黑衣人倒飞出去,强横的力道撞碎了房间内的后几根柱子,倒在残垣中,手拄着地面咽了咽唾沫。
“我会搞清楚的!”黑衣人眼中满是红血丝,双手死死握拳,指甲将手心割出血痕,却又很快消失不见。
突然,无数幽蓝的火焰从他身上冒了出来,在狭小的空间飞速燃起,将这里化为一片火海。
黑衣人咬着牙,从桌面抄起那枚心状宝石,转身消失在了火焰里。
塞西尔看着,没有动作也没有做,面上的平静慢慢消失,露出了一个微弱的、几乎不被人察觉的笑容。
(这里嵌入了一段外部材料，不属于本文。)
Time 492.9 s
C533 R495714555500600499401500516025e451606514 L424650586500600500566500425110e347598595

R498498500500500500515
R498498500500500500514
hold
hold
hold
随后一转手,强大的力量骤然降临,满天的火焰在一瞬间颤抖地匍匐,熄灭。
没关系,他改变主意了。
现在,该开始一场新的游戏了。
同一时间,程辙看着肖闻声那张脸,面色不变。
能量却在掌心暗中汇聚,旁人看不见的生命之丝叫嚣着而出,想要把这个胆大妄为的人撕成碎片。
他很久没有这种感觉了,但自从昨天晚上开始。
那种极端的,想要发泄的快感便一直持续到了现在。
比如现在,他就很想让面前这个人崩溃求饶,在绝望中,被生命之丝贯穿全身。
或者吸走这个人的全部生命也不错,一点一点感受自己的死去,更痛苦。
这时,肖闻声突然故意的笑了一下,手掌伸出来想要去搭少年的肩膀,可想起刚才程辙那迅猛的动作,只能硬生生停了下来,落到桌子上。
“别放在心上,程辙同学,我只是开个玩笑。"
肖闻声温和的把牌一张一张收了起来,环顾四周:“玩得太尽兴,都忘了本来要干嘛得了。”
“程辙同学,明天晚上有空吗,有一场流星雨,阎山正好有一家度假酒店适合观赏,我订好房间,一起来吗。”
阎山,听到这个名字,少年本能性地抬头,看向木址和他身后的三个同学。
不像南济市平常高山那样陡峭,寸草不生。阎山虽然取了个不好的名字,但三面环水,风景正好。
每一年都有无数游客慕命而来,产业蒸蒸日上的同时,闹鬼的传闻竟然喧嚣直上。
前年情侣郊游被恶鬼分尸,去年就能出现小孩子神隐穿梭时空,阎山这一年也愈发江河日下,大不如前了。
而肖闻声,他又想做什么。
“好。”程辙一转表情,伪装成一幅愉悦模样点了点头,朝人递出手:“成交?”
“那当然,记得带好望远镜,说不定还抢不到位置呢。”肖闻声重重地回握道。
两只手接触的一瞬间,程辙突然浑身泛起一阵寒颤,仿佛又回到了昨晚的最后时刻,那个周铮变成的校服男孩狼狈地倒在了血泊中,双眸睁大着,死死地盯着程辙。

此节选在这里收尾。